On November 13, 2006, PutChildrenFirst.org,
a parent-led organization advocating vaccine safety, issued a
press release to announce the results of a survey conducted October
27-30, 2006, by Zogby International of over 9,000 Americans to
learn their plans for getting flu shots, their knowledge of its
ingredients, and who they hold responsible for making sure vaccines
are safe.
The survey showed that an overwhelming
majority of Americans were unaware that most flu shots contain
mercury and that they would refuse a shot with mercury. After
learning that mercury is an ingredient, 74% of those polled said
they were less likely to get a flu shot and 86% of parents said
they were less likely to allow their child to get a shot.
Lisa Handley is a founding parent of PutChildrenFirst.org,
whose son Jamison had an adverse reaction to a flu shot with mercury
in 2003. "I know firsthand how life-changing a flu shot with
mercury can be, since our son began his regression into autism
after his flu shot," she states.
"With everything we know about the
dangers of mercury and the havoc it can wreak on young, developing
brains, there is no excuse for any vaccine to contain mercury,"
says Lyn Redwood, RN, MSN, President of SafeMinds, a nonprofit
organization committed to ending mercury-induced neurological
disorders.
"The survey reveals that Americans
are overwhelmingly in the dark about what is in most flu shots,"
Ms Redwood stated in the press release.
"They do not want a known neurotoxin
injected into their children, and they believe Congress and medical
professionals must be more vigilant about keeping vaccines safe
and mercury-free," she added.
PutChildrenFirst also advises that two
recent studies in leading medical journals admitted that limited
data exists to support the effectiveness of flu vaccines. One
study, in the Journal of the American Medical Association, noted
that, "there is scant data on the efficacy and effectiveness
of influenza vaccine in young children," the release notes.
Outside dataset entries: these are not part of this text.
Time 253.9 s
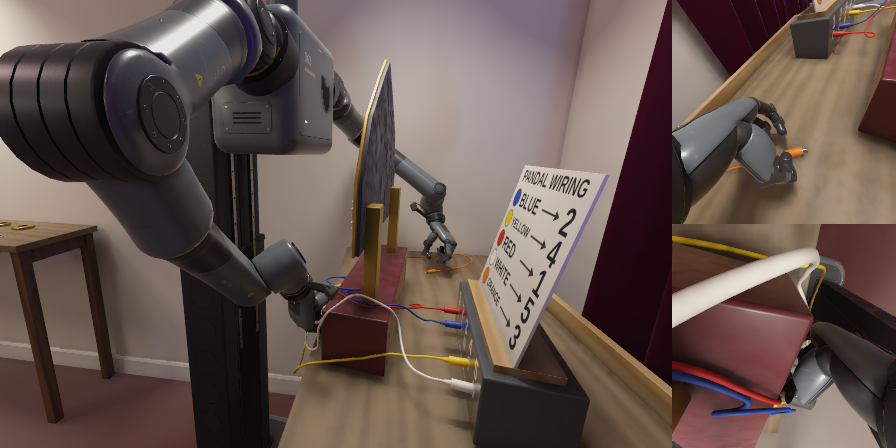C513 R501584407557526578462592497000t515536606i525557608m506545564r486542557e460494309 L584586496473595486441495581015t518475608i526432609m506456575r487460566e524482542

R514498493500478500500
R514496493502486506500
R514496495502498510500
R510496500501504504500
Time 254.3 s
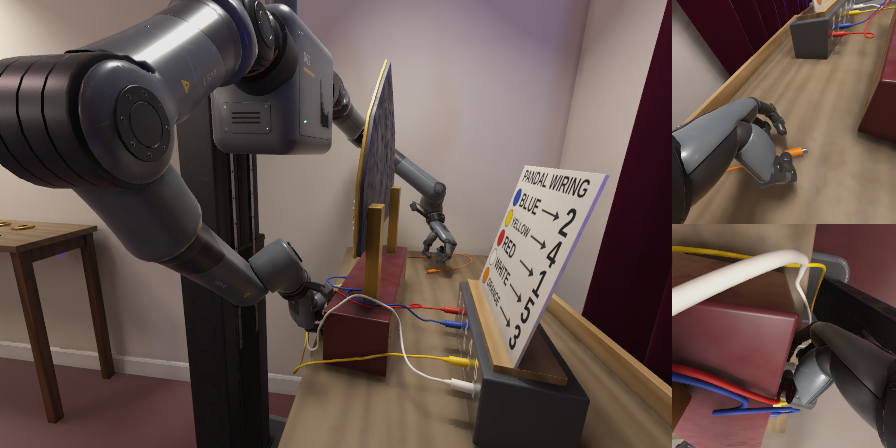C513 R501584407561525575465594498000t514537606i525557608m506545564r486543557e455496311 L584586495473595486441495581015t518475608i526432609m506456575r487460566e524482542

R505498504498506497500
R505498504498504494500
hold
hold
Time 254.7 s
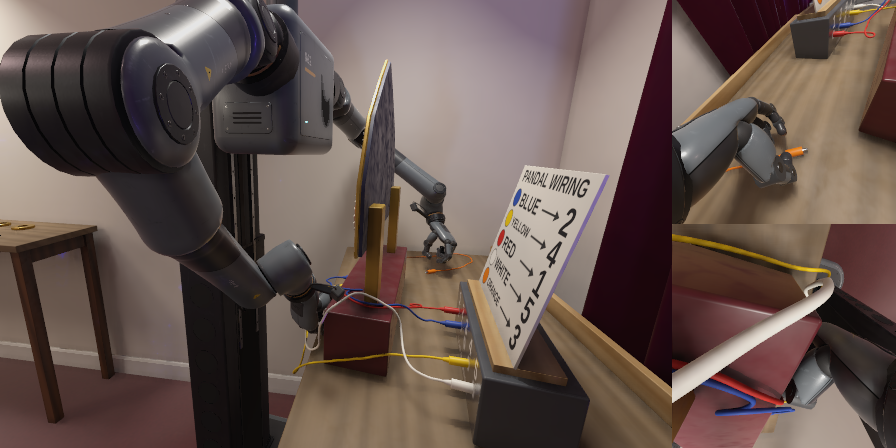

According to Ms Imus, we are beginning
to see prescribed vaccines, like the whole cell DPT and Rotovirus,
which are later found to be unsafe.
"While physicians warn the public
about the over use of antibiotics," she points out, "it
is the physicians themselves that over-prescribed these antibiotics
for every ailment under the sun."
"And like antibiotics," she
writes, "every time a new vaccine was developed, it quickly
found its way onto the immunization schedule along with the recommended
booster shots."
"We are now reaping the unintended
consequences of the overuse of these medical interventions,"
she states. "Instead of being healthier, we have a nation
of very sick children."
Forcing parents to inject poisonous concoctions
into innocent, helpless children against their will is a gross
violation of their most basic parental rights.
Evelyn Pringle is an investigative journalist
focused on exposing corruption in government and corporate America.